Now enjoy this latest offering of Sunday Soup.
Articles 📰
How DoorDash Became an $85 Billion Behemoth and Won the Delivery Wars
"Indeed, DoorDash almost crashed before making it off the ground. Xu now enjoys telling the story of the Stanford football game that made, and then promptly broke, the new startup in the fall of 2013. Overwhelmed with orders from student fans, Xu and his then-tiny team delivered every meal late—some dramatically so. The right thing to do was to refund every customer. But those refunds would cost the startup 40% of its bank account, leaving them with less than $30,000. They did it anyway, and then stayed up all night to bake cookies that they handed out to the customers the next day as an added mea culpa. It’s hard to know exactly how many customers would have returned without the we’re-sorry sweets, but the move cemented what the founders say was a core value of the startup: customer obsession."

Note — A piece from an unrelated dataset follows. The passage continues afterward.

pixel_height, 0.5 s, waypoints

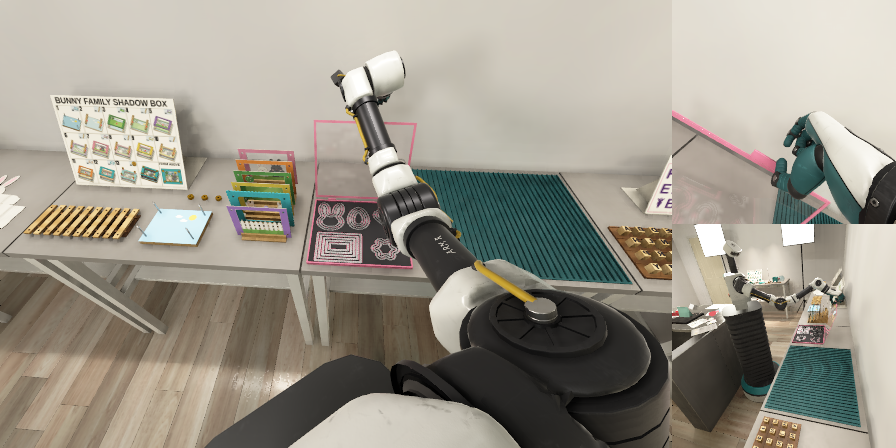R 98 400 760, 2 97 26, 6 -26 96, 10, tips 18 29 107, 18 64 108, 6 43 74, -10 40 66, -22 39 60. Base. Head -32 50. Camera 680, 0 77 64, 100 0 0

The Quest to Slow Aging Leads Scientists Into the Powerhouse of Cells
"Aging taps us on the shoulder in many ways: wrinkles, thinning hair, loss of flexibility, slowing of the brain. But the process also unfolds at a more fundamental, microscopic level, as the energy source inside most cells deteriorates. Scientists at Texas A&M University have discovered a way to recharge aging and damaged cells, an innovation that could lead to better treatment for a variety of conditions, including Alzheimer’s disease, muscular dystrophy and fatty liver disease."

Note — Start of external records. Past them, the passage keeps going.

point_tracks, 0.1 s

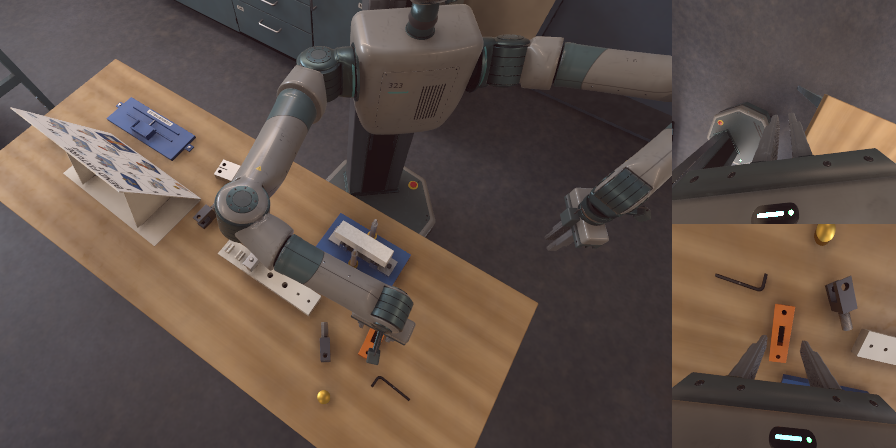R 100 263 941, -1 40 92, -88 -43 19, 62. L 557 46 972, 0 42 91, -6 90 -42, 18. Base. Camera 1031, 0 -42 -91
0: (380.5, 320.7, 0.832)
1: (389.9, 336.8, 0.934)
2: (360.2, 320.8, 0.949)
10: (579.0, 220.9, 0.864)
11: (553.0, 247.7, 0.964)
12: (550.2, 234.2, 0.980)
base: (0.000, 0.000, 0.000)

The ‘Race Against Time’ to Save Music Legends’ Decaying Tapes
"New problems are plaguing old reels, putting decades of history at risk. One man, armed with hair dryers and a love of tinkering, is leading the charge to rescue them."
Here’s What Ozempic Does to Your Brain, According to Doctors Who Prescribe It
"What’s unique about GLP-1s—a.k.a. Ozempic, Monjauro, Wegovy, and Zepbound, among others—is that they target hormones, which play a major role in your weight and weight loss, says Dr. Russo. These drugs work by mimicking a hormone that signals satiety, keeping you fuller for longer and requiring you to eat less. While this hormone is released in your gut, it’s also released in your brain, creating a feedback loop between the two that tells you when you’re full, says Dr. Russo."
What We’re Streaming📱🎧
How YouTube Ate Podcasts and TV
What We’re Reading 📖
World Eaters: How Venture Capital is Cannibalizing the Economy By Catherine Bracy

"The venture capital playbook is causing unique harms to society. And in World Eaters, Catherine Bracy offers a window into the pernicious aspects of VC and shows us how its bad practices are bleeding into all industries, undermining the labor and housing markets and posing unique dangers to the economy at large. VC’s creates a wide, powerful wake that impacts the average consumer just as much as it does investors and entrepreneurs.
In researching this book, Bracy has interviewed founders, fund managers, contract and temp workers in the gig economy, and Limited Partners across the landscape. She learned that the current VC model is not a good fit for the majority of start-ups, and yet, there are too few options for early stage funding outside of VC dollars. And while there are some alternative paths for sustainable, responsible growth, without the help of regulators, there is not much motivation to drive investors from the roulette table that is venture capital.
World Eaters is an eye-opening account of the ways that the values of contemporary venture capital hurt founders, consumers, and the market. Bracy’s clear-eyed debut is a must-read for fans of Winners Take All, Super Pumped, and Brotopia, an appealing 'insider / outsider' perspective on Silicon Valley, and those who are fascinated to look under the hood and learn why the modern economy is not working for most of us."